Interview: Investigating genetic and epigenetic landscapes with long-read sequencing

Dr. Matthew Naish is a Postdoctoral Research Associate in Ian Henderson’s lab at Cambridge, where his research focuses on the assembly of Arabidopsis thaliana and the full resolution of all five centromeres. We caught up with Matthew to discuss his current research interests, how he came to work with Arabidopsis, and how long-read sequencing is allowing the genetic and epigenetic landscape of Arabidopsis thaliana to be investigated for the first time.

In addition to Matthew's interview, you can also find out more about his research by watching a webinar he recently presented on ‘Investigating genetic and epigenetic landscapes with long-read sequencing'.

Watch webinar

What are your current research interests?
My research interests are in understanding the structure and function of genomes and how this is impacted by the chromatin landscape found within a cell. Currently, I am working to assemble the missing centromere sequences and use these to investigate different aspects of centromeric function, its epigenetic determination and wider evolution – in relation to the process of meiotic recombination that shapes genetic variation in plant and animal genomes.

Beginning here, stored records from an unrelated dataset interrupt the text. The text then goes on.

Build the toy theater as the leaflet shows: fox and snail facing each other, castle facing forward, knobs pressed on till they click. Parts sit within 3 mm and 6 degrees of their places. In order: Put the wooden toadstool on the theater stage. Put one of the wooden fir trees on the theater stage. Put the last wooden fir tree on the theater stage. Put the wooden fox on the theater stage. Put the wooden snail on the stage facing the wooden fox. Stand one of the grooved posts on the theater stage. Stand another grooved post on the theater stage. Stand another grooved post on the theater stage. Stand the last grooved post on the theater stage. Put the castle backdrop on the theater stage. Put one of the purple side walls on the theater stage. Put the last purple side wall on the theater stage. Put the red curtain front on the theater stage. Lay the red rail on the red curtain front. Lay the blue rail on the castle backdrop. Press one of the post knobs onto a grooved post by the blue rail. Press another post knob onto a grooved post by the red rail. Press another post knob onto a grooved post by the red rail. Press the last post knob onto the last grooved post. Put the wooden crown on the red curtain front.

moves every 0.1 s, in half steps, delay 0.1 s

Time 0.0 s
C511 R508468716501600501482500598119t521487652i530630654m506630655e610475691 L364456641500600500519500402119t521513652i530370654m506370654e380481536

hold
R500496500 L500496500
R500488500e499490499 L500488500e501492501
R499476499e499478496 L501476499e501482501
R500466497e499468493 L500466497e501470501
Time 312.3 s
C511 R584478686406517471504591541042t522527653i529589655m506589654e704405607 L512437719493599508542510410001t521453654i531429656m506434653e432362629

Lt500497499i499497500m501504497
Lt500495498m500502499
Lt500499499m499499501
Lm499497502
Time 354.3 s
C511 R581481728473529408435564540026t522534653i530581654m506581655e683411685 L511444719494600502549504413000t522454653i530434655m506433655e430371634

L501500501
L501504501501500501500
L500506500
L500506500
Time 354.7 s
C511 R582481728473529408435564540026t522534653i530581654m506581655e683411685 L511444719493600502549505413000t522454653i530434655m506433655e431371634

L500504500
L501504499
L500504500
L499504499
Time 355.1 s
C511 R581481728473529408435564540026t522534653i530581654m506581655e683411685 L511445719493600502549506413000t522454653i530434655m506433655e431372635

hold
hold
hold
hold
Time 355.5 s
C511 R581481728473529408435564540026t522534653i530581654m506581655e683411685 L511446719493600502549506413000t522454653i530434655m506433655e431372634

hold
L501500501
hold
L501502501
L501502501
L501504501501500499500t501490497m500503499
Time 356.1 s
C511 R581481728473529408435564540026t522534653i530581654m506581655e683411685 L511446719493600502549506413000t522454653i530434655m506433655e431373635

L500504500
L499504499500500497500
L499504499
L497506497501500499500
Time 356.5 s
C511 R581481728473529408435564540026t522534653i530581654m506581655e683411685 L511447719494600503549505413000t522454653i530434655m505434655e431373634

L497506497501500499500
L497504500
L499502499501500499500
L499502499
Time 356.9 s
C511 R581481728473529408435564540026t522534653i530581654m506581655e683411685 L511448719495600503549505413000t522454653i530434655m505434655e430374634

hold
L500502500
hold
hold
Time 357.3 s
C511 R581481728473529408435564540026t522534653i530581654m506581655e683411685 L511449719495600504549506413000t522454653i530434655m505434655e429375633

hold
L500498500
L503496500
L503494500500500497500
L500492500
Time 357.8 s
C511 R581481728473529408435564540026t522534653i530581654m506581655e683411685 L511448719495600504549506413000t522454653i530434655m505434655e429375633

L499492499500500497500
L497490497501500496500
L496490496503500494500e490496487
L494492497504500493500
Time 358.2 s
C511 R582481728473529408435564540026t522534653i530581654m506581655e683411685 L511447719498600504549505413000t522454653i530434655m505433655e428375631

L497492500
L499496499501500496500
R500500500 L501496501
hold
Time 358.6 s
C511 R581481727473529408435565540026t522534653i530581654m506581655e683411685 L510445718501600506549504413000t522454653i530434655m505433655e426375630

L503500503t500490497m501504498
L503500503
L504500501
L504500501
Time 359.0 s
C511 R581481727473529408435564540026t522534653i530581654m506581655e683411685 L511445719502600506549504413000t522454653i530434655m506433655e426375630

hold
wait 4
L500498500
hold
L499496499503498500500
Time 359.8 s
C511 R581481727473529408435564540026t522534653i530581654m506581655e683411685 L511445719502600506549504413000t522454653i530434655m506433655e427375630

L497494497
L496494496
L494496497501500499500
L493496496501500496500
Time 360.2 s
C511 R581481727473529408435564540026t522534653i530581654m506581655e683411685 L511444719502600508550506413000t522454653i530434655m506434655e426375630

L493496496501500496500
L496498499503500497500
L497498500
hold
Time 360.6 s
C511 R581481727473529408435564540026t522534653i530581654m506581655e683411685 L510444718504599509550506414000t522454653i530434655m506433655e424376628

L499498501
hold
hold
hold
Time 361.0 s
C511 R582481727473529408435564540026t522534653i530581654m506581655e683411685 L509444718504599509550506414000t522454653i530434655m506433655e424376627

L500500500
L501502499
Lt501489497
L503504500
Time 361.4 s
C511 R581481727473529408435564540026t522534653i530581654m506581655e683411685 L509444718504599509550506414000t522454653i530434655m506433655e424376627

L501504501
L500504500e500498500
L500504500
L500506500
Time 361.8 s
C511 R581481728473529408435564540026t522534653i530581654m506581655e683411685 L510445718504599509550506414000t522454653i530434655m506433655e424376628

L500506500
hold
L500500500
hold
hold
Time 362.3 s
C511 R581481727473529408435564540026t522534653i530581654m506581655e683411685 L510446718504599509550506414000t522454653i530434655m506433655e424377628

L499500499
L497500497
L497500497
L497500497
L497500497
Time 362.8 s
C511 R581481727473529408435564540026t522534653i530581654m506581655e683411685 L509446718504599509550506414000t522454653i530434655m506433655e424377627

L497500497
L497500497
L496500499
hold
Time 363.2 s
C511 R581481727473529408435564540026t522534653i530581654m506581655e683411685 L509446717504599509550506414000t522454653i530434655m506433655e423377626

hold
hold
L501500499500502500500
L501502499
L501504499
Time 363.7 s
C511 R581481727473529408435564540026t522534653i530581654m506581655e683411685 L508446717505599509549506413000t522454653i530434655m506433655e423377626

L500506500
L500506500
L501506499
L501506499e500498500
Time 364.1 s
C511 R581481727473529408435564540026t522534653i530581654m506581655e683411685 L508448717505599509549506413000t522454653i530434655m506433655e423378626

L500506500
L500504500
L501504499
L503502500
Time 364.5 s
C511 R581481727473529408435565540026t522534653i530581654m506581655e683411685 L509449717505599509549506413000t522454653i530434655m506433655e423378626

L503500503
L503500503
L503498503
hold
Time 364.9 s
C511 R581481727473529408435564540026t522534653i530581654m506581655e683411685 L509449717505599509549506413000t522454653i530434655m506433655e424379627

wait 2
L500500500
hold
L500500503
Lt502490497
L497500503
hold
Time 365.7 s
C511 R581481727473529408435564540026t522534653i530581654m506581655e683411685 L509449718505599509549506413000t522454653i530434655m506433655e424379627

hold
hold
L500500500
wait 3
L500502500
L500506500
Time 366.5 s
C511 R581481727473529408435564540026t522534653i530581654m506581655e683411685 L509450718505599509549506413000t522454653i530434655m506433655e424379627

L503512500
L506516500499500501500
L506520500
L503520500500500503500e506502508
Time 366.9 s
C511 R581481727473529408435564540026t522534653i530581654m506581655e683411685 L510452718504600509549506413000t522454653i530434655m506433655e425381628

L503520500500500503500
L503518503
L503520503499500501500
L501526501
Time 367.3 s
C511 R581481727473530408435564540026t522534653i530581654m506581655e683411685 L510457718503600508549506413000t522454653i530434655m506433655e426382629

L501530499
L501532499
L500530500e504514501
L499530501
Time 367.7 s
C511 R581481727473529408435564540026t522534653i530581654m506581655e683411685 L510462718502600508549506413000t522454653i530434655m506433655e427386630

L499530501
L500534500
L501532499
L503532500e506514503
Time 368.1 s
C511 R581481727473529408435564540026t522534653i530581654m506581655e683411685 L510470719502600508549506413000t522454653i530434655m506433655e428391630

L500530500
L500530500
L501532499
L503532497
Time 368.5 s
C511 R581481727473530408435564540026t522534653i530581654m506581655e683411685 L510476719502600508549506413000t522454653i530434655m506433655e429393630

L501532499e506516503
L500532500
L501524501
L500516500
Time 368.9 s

What first ignited your interest in plant genomics?
My Ph.D. was centred on cellular regeneration in plants as I found it fascinating that differentiated cells retained the ability to re-differentiate themselves to new cell types. This process involves the activation of suppressed gene networks and sweeping changes to the chromatin landscape. From my work in this system, I realised how genomics is foundational to understanding how these gene networks interact and fit together to address biological questions.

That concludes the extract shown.